Pourquoi les clauses de désignation ne sont pas forcément bénéfiques aux salariés
Qui plus est les députés socialistes signataires semblent ignorer que les clauses de désignation au bénéfice des Institutions de Prévoyance n’apportent pas les avantages annoncés par les syndicats :
1- Sur le fond :
- La mutualisation par branche favorise les secteurs en développement. Elle pénalise ceux qui sont en récession. En ce domaine une mutualisation interbranches est beaucoup plus équitable,
- La mutualisation par risques imaginée dans certains accords de branche ne sert à rien :
A - pour les couvertures décès pendant la vie active il y a peu d’écarts de mortalité dans les populations concernées. La mortalité tient beaucoup aux habitudes de vie : fumeurs/non-fumeurs, mortalité accidentelle…
B- en incapacité de travail elle peut même se révéler contreproductive en faisant financer les entreprises qui ont une mauvaise gestion du risque par celles qui ont une bonne gestion. Il ne faut pas oublier qu’en incapacité de travail on peut percevoir des sommes plus importantes qu’en activité lorsqu’on additionne les prestations provenant de différents contrats : prévoyance entreprise, remboursement de prêt bancaire… et autres couvertures individuelles. En fait le plus souvent les petites entreprises subissent les résultats déficitaires des grandes entreprises.
2 – Sur la forme :
A- certains accords de branche compliquent inutilement une couverture de risques déjà difficile à comprendre par les assurés en prévoyant des dispositions d’action sociale confuses voire même des prises en charge de cotisations à des clubs… qui n’ont rien à voir avec les risques de prévoyance et qui relèvent plutôt de l’assistance. Les syndicats pourraient très bien financer ces pseudos garanties à partir de leurs cotisations syndicales et n’ont pas à imposer des charges supplémentaires à des salariés qui n’en ont pas le besoin,
B- les frais appliqués par les Institutions de prévoyance à leurs contrats d’assurance sont élevés autour de 20 %. Ils sont beaucoup plus élevés que les 10 % souvent annoncés car ils se décomposent le plus souvent en frais d’acquisition et frais de gestion,
C– le service aux clients n’est pas toujours bon voire même catastrophique jusqu’à des résiliations de contrats en cas de sinistres justement au moment où l’assuré a besoin du maximum d’appui de son assureur.

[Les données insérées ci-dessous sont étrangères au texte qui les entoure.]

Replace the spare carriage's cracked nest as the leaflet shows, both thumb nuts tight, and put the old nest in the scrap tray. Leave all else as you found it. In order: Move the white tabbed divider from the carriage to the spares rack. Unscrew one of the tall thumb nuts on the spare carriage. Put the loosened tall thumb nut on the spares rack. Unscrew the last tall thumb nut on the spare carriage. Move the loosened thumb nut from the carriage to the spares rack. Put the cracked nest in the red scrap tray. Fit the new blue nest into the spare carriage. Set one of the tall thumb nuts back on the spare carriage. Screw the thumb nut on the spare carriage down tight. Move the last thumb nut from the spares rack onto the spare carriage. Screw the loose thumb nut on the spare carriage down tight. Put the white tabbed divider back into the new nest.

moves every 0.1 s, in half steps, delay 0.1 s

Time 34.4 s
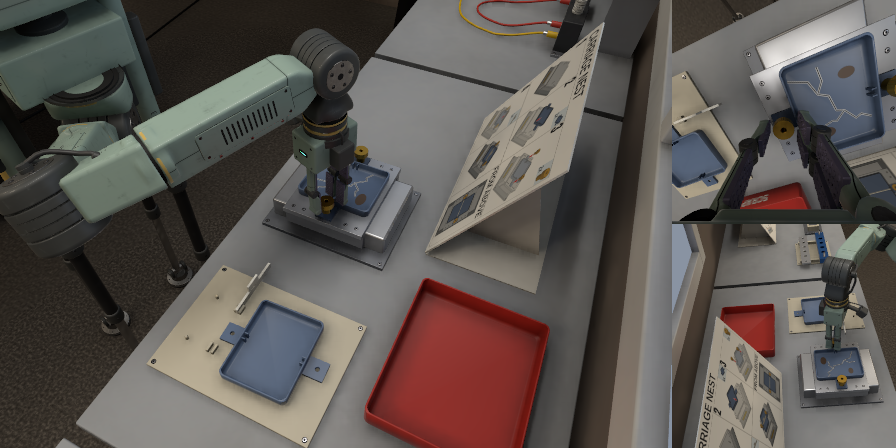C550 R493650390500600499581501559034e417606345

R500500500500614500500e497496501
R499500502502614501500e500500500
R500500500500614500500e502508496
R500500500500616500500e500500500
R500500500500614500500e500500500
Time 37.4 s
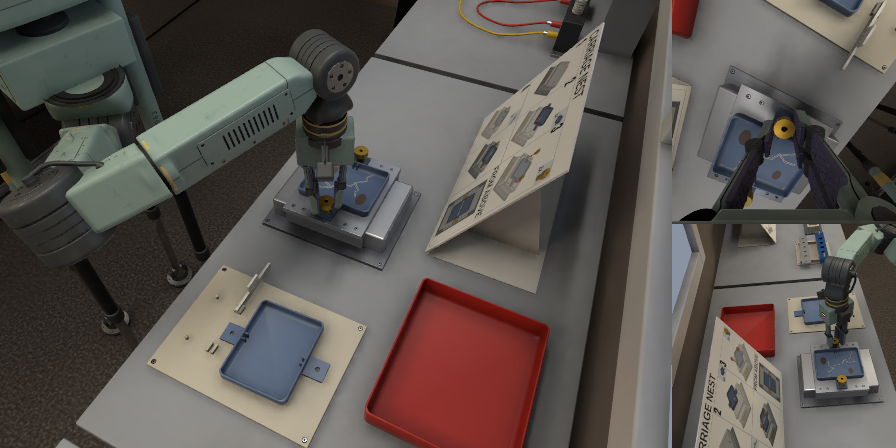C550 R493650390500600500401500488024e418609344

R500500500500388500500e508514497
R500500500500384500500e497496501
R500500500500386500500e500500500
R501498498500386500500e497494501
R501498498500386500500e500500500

On est donc bien loin des valeurs de solidarité et des missions de régulateur social revendiquées par les partenaires sociaux qui ont finalement comme seul objectif de maintenir un système de financement opaque d’organisations syndicales.

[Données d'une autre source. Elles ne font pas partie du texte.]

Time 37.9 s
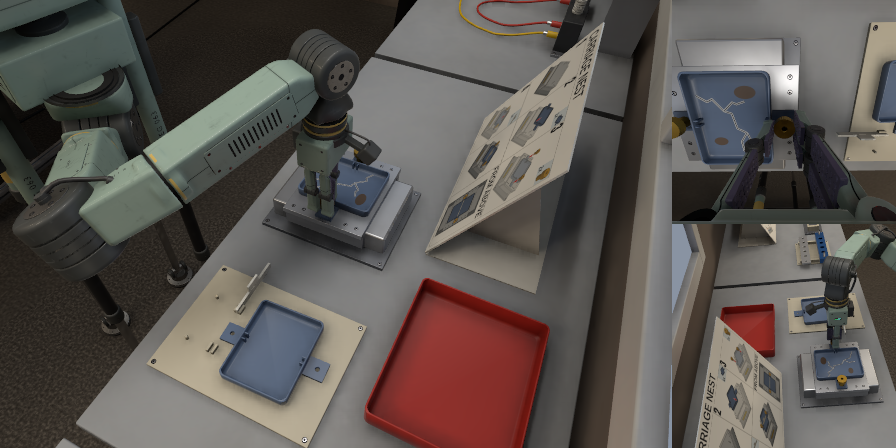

En cette occasion le paritarisme ne montre pas – une fois de plus - son sens des responsabilités et de l’intérêt général.
Quelles solutions ?
Un régime unifié de retraite complémentaire par répartition des salariés sera institué au 1er janvier 2019. L’Agirc sera absorbée par l’Arrco qui dispose de réserves financières plus importantes. L’historique statut cadre de 1947 qui comportait un volet prévoyance va donc disparaître.

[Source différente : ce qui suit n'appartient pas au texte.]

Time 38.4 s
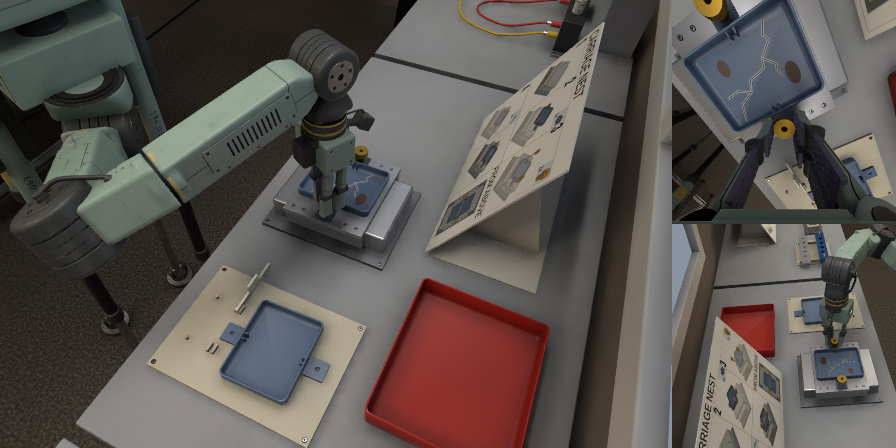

Pourquoi ne pas en profiter pour créer à partir du 1er janvier 2019 un régime de prévoyance pour l’ensemble des salariés- totalement distinct du régime de retraite - simple et ouvert à l’ensemble des acteurs (compagnies d’assurance, institutions de prévoyance, mutuelles 45), et identique quelles que soient les branches qui prévoient de par leurs convetnions collectives un régime collectif de prévoyance. Ce serait beaucoup plus compréhensible pour les salariés qui bénéficieraient d’un régime de prévoyance complémentaire minimum y compris en cas de changement d’employeur. Chaque entreprise pourrait alors compléter ce régime en fonction de sa propre stratégie de protection sociale au bénéfice de ses salariés. Les entreprises offrant une protection sociale de bonne qualité deviendront plus attractives pour recruter du personnel de qualité.